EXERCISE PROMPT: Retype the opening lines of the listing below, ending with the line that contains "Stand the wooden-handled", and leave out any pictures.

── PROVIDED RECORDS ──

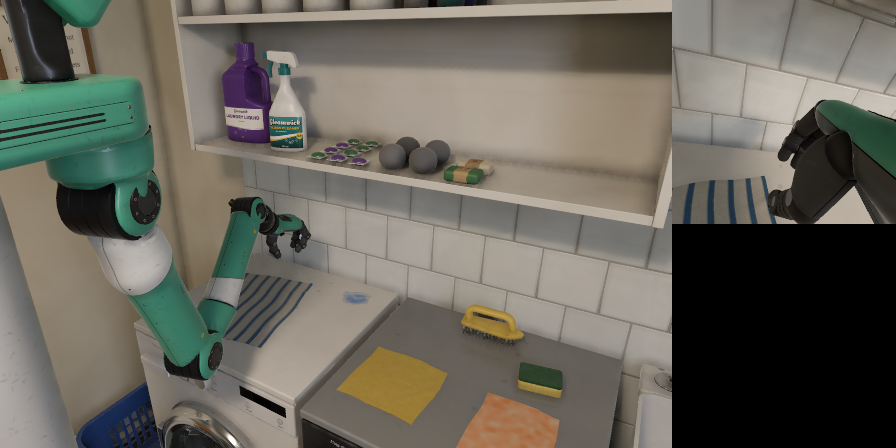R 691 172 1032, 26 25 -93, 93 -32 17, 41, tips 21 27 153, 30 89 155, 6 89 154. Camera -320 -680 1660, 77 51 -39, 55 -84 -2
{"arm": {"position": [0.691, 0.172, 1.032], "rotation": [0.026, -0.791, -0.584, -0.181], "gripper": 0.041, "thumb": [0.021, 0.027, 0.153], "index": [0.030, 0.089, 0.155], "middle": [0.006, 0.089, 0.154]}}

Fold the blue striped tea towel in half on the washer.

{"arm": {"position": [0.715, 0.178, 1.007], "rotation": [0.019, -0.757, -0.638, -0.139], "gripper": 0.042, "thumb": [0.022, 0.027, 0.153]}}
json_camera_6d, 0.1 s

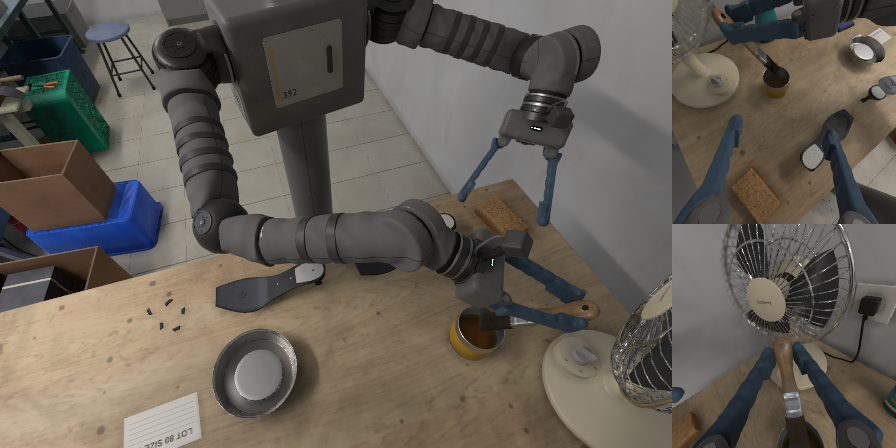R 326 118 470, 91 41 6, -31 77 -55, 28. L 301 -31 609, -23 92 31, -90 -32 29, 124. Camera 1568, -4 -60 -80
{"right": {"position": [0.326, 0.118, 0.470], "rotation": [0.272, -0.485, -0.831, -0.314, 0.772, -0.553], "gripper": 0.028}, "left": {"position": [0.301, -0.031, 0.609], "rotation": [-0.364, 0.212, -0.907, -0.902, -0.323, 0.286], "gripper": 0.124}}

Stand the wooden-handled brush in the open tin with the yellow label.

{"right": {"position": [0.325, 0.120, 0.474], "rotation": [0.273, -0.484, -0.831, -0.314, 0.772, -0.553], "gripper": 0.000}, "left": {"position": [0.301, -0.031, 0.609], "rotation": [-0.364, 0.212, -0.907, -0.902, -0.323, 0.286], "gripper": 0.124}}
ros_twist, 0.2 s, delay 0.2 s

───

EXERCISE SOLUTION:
R 691 172 1032, 26 25 -93, 93 -32 17, 41, tips 21 27 153, 30 89 155, 6 89 154. Camera -320 -680 1660, 77 51 -39, 55 -84 -2
{"arm": {"position": [0.691, 0.172, 1.032], "rotation": [0.026, -0.791, -0.584, -0.181], "gripper": 0.041, "thumb": [0.021, 0.027, 0.153], "index": [0.030, 0.089, 0.155], "middle": [0.006, 0.089, 0.154]}}

Fold the blue striped tea towel in half on the washer.

{"arm": {"position": [0.715, 0.178, 1.007], "rotation": [0.019, -0.757, -0.638, -0.139], "gripper": 0.042, "thumb": [0.022, 0.027, 0.153]}}
json_camera_6d, 0.1 s

R 326 118 470, 91 41 6, -31 77 -55, 28. L 301 -31 609, -23 92 31, -90 -32 29, 124. Camera 1568, -4 -60 -80
{"right": {"position": [0.326, 0.118, 0.470], "rotation": [0.272, -0.485, -0.831, -0.314, 0.772, -0.553], "gripper": 0.028}, "left": {"position": [0.301, -0.031, 0.609], "rotation": [-0.364, 0.212, -0.907, -0.902, -0.323, 0.286], "gripper": 0.124}}

Stand the wooden-handled brush in the open tin with the yellow label.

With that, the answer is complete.